Healthier Waffles with Coconut Yoghurt + Berries
Prep time: 5 mins | Baking time: 10-15 minutes
Ingredients:
- 1 cup wholemeal spelt flour
- 1 cup oat flour*
- 1 tbsp baking powder
- 1/4 tsp sea salt
- 1 tsp ground cinnamon
- 2 eggs, room temperature
- 80g unsalted butter
- 1 1/2 cup milk of choice
- 1 tsp vanilla extract
Instructions:
- Heat your waffle maker.
- Melt the butter in the microwave and set aside to cool.
- In a large bowl, combine the oat flour, spelt flour, baking powder and sea salt.
- Make a slight well before adding the eggs, butter, milk and vanilla extract. Whisk well until until no lumps are visible.
- Pour about 1/3 cup of the waffle batter into the hot waffle press.

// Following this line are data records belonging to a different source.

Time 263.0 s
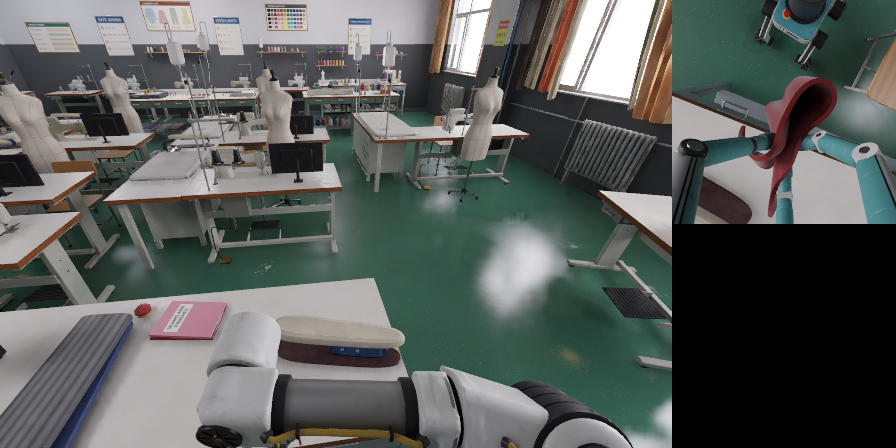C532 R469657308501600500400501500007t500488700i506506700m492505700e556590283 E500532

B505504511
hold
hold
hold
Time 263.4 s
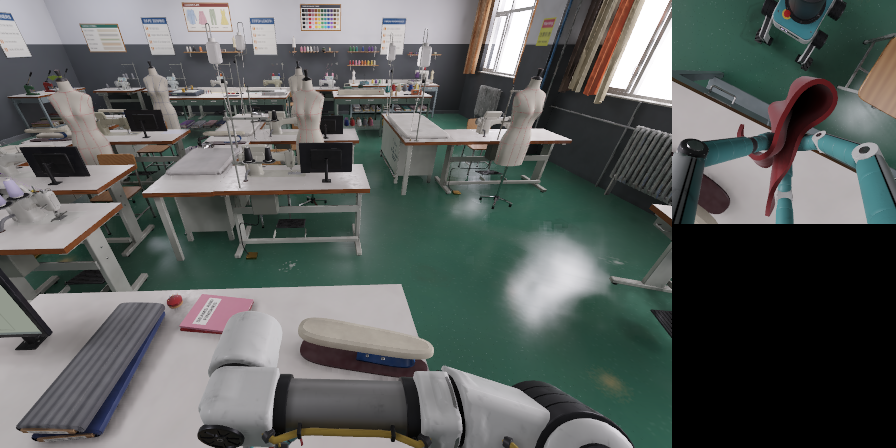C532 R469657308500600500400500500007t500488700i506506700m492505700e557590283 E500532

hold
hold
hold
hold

- Cook for approximately 5 mintues or until crisp and golden.
- Serve with your desired toppings. We opt for a dollop of coconut yoghurt, some berries and a drizzle of maple syrup.
Note:
OAT FLOUR - You can make oat flour simply by blending rolled oats until you achieve a fine texture.
FREEZE - Waffles can be frozen. Spread out indiviudally until frozen and then place in a container or zip lock bag. These can be heated until the grill or in the toaster.